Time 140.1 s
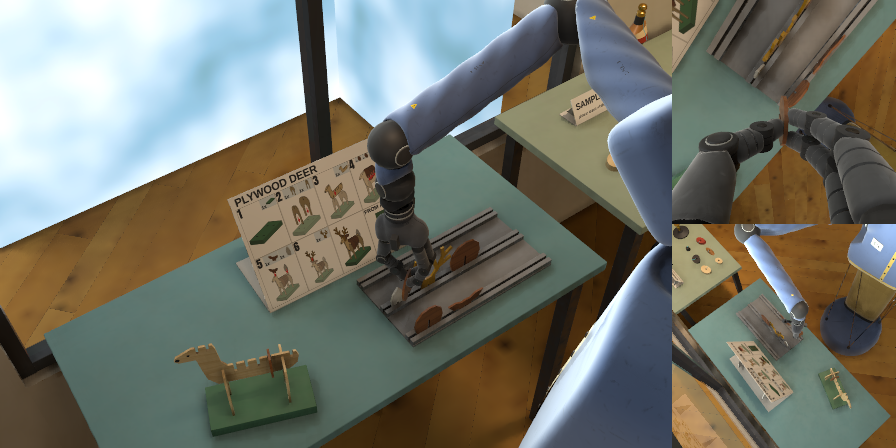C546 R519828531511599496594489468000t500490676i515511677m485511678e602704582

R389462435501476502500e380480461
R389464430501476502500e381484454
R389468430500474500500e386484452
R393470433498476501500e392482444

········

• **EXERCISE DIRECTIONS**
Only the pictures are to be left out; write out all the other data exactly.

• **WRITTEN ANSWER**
Time 140.1 s
C546 R519828531511599496594489468000t500490676i515511677m485511678e602704582

R389462435501476502500e380480461
R389464430501476502500e381484454
R389468430500474500500e386484452
R393470433498476501500e392482444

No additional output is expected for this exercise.